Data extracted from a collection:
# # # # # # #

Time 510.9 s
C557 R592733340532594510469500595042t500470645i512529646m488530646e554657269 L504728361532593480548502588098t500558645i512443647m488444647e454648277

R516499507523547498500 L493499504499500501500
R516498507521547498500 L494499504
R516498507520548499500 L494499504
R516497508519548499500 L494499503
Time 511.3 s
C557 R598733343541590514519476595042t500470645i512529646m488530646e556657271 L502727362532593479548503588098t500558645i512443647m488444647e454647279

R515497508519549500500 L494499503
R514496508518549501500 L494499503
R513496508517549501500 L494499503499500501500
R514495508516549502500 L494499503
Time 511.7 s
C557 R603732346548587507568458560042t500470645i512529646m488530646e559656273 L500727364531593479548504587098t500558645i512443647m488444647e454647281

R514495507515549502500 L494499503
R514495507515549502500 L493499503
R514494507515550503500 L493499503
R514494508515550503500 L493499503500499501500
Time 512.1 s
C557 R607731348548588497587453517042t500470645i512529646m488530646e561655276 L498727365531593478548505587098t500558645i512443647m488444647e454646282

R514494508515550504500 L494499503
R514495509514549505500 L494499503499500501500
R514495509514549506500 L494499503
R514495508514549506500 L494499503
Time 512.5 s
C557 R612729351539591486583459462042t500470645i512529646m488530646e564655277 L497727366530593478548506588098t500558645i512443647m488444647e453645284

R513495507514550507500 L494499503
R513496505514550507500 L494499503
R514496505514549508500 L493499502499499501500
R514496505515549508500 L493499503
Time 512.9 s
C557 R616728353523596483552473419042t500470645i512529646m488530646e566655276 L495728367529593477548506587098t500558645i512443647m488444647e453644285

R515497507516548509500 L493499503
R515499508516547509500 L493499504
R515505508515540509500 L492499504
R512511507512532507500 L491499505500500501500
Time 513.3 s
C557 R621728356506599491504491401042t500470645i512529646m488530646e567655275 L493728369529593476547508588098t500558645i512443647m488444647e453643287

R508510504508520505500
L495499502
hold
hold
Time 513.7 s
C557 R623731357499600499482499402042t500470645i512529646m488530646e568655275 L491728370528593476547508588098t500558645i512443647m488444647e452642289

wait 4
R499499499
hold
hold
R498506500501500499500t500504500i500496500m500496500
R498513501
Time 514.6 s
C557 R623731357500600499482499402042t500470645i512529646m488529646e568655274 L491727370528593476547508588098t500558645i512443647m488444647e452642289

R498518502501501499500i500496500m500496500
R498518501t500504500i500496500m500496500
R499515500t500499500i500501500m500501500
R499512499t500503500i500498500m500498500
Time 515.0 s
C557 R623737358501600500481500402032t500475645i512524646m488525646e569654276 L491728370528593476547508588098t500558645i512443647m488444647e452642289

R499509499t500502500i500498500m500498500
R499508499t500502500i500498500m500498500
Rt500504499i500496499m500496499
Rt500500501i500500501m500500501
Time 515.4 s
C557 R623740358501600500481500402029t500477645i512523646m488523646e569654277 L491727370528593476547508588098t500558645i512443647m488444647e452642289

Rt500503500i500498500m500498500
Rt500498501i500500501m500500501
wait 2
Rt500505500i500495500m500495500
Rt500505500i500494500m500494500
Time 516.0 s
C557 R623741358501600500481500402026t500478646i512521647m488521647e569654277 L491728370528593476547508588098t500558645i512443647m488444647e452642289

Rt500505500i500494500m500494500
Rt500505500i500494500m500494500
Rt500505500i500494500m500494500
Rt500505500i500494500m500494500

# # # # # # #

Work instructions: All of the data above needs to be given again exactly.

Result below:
Time 510.9 s
C557 R592733340532594510469500595042t500470645i512529646m488530646e554657269 L504728361532593480548502588098t500558645i512443647m488444647e454648277

R516499507523547498500 L493499504499500501500
R516498507521547498500 L494499504
R516498507520548499500 L494499504
R516497508519548499500 L494499503
Time 511.3 s
C557 R598733343541590514519476595042t500470645i512529646m488530646e556657271 L502727362532593479548503588098t500558645i512443647m488444647e454647279

R515497508519549500500 L494499503
R514496508518549501500 L494499503
R513496508517549501500 L494499503499500501500
R514495508516549502500 L494499503
Time 511.7 s
C557 R603732346548587507568458560042t500470645i512529646m488530646e559656273 L500727364531593479548504587098t500558645i512443647m488444647e454647281

R514495507515549502500 L494499503
R514495507515549502500 L493499503
R514494507515550503500 L493499503
R514494508515550503500 L493499503500499501500
Time 512.1 s
C557 R607731348548588497587453517042t500470645i512529646m488530646e561655276 L498727365531593478548505587098t500558645i512443647m488444647e454646282

R514494508515550504500 L494499503
R514495509514549505500 L494499503499500501500
R514495509514549506500 L494499503
R514495508514549506500 L494499503
Time 512.5 s
C557 R612729351539591486583459462042t500470645i512529646m488530646e564655277 L497727366530593478548506588098t500558645i512443647m488444647e453645284

R513495507514550507500 L494499503
R513496505514550507500 L494499503
R514496505514549508500 L493499502499499501500
R514496505515549508500 L493499503
Time 512.9 s
C557 R616728353523596483552473419042t500470645i512529646m488530646e566655276 L495728367529593477548506587098t500558645i512443647m488444647e453644285

R515497507516548509500 L493499503
R515499508516547509500 L493499504
R515505508515540509500 L492499504
R512511507512532507500 L491499505500500501500
Time 513.3 s
C557 R621728356506599491504491401042t500470645i512529646m488530646e567655275 L493728369529593476547508588098t500558645i512443647m488444647e453643287

R508510504508520505500
L495499502
hold
hold
Time 513.7 s
C557 R623731357499600499482499402042t500470645i512529646m488530646e568655275 L491728370528593476547508588098t500558645i512443647m488444647e452642289

wait 4
R499499499
hold
hold
R498506500501500499500t500504500i500496500m500496500
R498513501
Time 514.6 s
C557 R623731357500600499482499402042t500470645i512529646m488529646e568655274 L491727370528593476547508588098t500558645i512443647m488444647e452642289

R498518502501501499500i500496500m500496500
R498518501t500504500i500496500m500496500
R499515500t500499500i500501500m500501500
R499512499t500503500i500498500m500498500
Time 515.0 s
C557 R623737358501600500481500402032t500475645i512524646m488525646e569654276 L491728370528593476547508588098t500558645i512443647m488444647e452642289

R499509499t500502500i500498500m500498500
R499508499t500502500i500498500m500498500
Rt500504499i500496499m500496499
Rt500500501i500500501m500500501
Time 515.4 s
C557 R623740358501600500481500402029t500477645i512523646m488523646e569654277 L491727370528593476547508588098t500558645i512443647m488444647e452642289

Rt500503500i500498500m500498500
Rt500498501i500500501m500500501
wait 2
Rt500505500i500495500m500495500
Rt500505500i500494500m500494500
Time 516.0 s
C557 R623741358501600500481500402026t500478646i512521647m488521647e569654277 L491728370528593476547508588098t500558645i512443647m488444647e452642289

Rt500505500i500494500m500494500
Rt500505500i500494500m500494500
Rt500505500i500494500m500494500
Rt500505500i500494500m500494500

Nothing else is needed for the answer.